The authors evaluate SKILLSVOTE on Terminal-Bench 2.0, comparing offline and online evolution settings with a no-skill baseline. Results show that offline evolution yields significant improvements across all difficulty levels, while online evolution provides smaller but positive gains, particularly on medium and hard tasks. The use of task-conditioned recommendation enhances performance by mitigating negative transfer from irrelevant skills. Offline evolution consistently improves performance across all difficulty levels compared to the baseline. Online evolution provides smaller but positive gains, with the largest improvements observed on medium and hard tasks. Task-conditioned recommendation reduces negative transfer and enhances the overall effectiveness of skill exposure.
The authors evaluate SKILLSVOTE on two benchmarks, showing that both offline and online evolution improve performance across different task types. Results indicate that skill recommendation enhances the utility of the library by filtering out harmful or irrelevant skills, leading to more consistent gains. Offline evolution transfers skills from historical trajectories to unseen tasks, improving performance on both benchmarks. Online evolution yields smaller but positive gains, with recommendation helping to mitigate negative transfer from poorly matched skills. Task-conditioned recommendation improves the balance of skill exposure, reducing harmful effects and enhancing overall performance.
The authors analyze the impact of recommendation on skill library performance in both online and offline settings, showing that recommendation mitigates negative transfer by filtering harmful skill exposure. Results indicate that offline evolution produces a more effective skill library than online evolution, and that recommendation enhances the utility of both types of libraries by improving the balance between positive and negative task-level contributions. Recommendation reduces negative transfer by filtering harmful skill exposure in both online and offline settings. Offline evolution produces a more effective skill library than online evolution, as evidenced by stronger gains in the offline setting. Recommendation improves the balance between positive and negative task-level contributions, enhancing overall library utility.

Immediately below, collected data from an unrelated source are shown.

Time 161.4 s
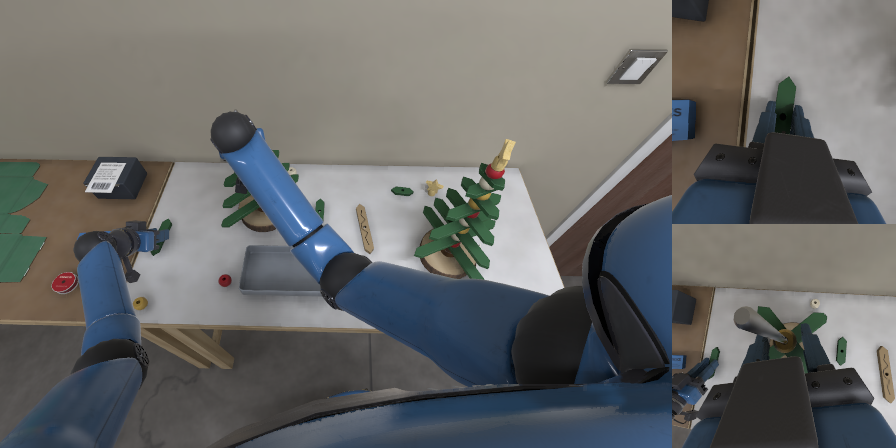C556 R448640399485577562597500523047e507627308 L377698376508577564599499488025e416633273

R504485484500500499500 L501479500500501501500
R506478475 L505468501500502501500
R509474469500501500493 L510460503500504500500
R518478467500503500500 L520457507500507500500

The authors evaluate SKILLSVOTE across multiple benchmarks by comparing offline and online evolution strategies against a no-skill baseline. Results indicate that offline evolution consistently yields stronger performance gains across all difficulty levels by effectively transferring historical skills to unseen tasks, whereas online evolution provides more modest but reliable improvements, particularly on complex tasks. The integration of task-conditioned recommendation further validates its capacity to filter out irrelevant or harmful skills, effectively mitigating negative transfer and balancing task-level contributions in both settings. Overall, the experiments demonstrate that evolutionary skill exposure combined with targeted recommendation significantly enhances model performance and library utility.